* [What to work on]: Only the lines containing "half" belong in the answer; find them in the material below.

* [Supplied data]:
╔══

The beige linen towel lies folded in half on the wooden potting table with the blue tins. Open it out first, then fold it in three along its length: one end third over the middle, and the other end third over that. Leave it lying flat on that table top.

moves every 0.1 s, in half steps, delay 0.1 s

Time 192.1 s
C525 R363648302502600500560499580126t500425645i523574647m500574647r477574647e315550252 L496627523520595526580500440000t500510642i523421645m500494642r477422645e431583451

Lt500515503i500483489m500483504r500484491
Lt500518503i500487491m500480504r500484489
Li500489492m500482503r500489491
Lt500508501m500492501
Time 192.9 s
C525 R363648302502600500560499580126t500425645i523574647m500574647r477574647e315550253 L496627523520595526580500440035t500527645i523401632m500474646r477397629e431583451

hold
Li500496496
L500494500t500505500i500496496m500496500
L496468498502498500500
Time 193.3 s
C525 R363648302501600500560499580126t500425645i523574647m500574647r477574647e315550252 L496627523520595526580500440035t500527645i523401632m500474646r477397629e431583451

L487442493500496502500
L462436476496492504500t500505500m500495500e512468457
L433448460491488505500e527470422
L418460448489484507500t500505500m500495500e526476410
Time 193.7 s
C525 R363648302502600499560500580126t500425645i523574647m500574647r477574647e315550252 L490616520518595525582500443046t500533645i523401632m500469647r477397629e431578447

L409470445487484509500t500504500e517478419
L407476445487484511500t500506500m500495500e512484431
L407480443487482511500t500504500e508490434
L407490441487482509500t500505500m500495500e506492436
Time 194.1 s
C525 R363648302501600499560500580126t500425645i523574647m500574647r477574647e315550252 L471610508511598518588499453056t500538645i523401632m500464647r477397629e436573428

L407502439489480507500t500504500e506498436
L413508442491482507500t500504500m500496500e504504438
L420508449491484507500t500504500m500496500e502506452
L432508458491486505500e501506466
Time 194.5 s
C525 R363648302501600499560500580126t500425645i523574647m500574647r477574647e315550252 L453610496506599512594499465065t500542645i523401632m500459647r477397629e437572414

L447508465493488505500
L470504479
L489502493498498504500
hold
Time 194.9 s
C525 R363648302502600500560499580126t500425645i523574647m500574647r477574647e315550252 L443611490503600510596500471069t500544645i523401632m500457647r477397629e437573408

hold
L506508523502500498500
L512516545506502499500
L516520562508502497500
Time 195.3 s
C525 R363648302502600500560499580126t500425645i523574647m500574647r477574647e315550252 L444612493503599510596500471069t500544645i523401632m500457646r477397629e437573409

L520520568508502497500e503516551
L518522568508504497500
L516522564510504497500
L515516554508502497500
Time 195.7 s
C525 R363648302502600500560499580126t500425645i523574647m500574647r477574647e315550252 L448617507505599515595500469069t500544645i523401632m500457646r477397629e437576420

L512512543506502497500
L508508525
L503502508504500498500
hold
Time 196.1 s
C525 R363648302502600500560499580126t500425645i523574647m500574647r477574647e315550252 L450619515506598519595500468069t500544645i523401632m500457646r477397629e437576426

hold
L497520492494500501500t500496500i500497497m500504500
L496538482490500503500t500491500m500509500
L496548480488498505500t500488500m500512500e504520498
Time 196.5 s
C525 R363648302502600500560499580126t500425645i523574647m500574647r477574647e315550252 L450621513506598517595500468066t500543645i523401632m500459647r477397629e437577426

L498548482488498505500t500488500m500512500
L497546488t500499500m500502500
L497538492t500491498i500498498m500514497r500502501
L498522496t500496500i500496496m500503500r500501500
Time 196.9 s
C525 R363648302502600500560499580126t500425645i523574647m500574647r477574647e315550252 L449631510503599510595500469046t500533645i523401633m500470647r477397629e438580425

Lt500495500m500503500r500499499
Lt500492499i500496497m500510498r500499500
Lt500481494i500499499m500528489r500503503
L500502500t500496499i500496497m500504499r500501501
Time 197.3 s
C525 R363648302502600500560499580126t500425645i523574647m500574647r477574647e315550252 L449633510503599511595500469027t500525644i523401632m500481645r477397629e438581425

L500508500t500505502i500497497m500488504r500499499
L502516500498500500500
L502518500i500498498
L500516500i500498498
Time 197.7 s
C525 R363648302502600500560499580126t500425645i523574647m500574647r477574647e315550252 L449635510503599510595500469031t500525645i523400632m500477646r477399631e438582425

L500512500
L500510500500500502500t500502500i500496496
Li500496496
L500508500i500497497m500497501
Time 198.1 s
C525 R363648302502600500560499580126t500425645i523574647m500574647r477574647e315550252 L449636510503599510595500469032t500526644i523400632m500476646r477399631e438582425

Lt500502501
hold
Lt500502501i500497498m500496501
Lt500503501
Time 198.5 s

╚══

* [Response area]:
The beige linen towel lies folded in half on the wooden potting table with the blue tins. Open it out first, then fold it in three along its length: one end third over the middle, and the other end third over that. Leave it lying flat on that table top.
moves every 0.1 s, in half steps, delay 0.1 s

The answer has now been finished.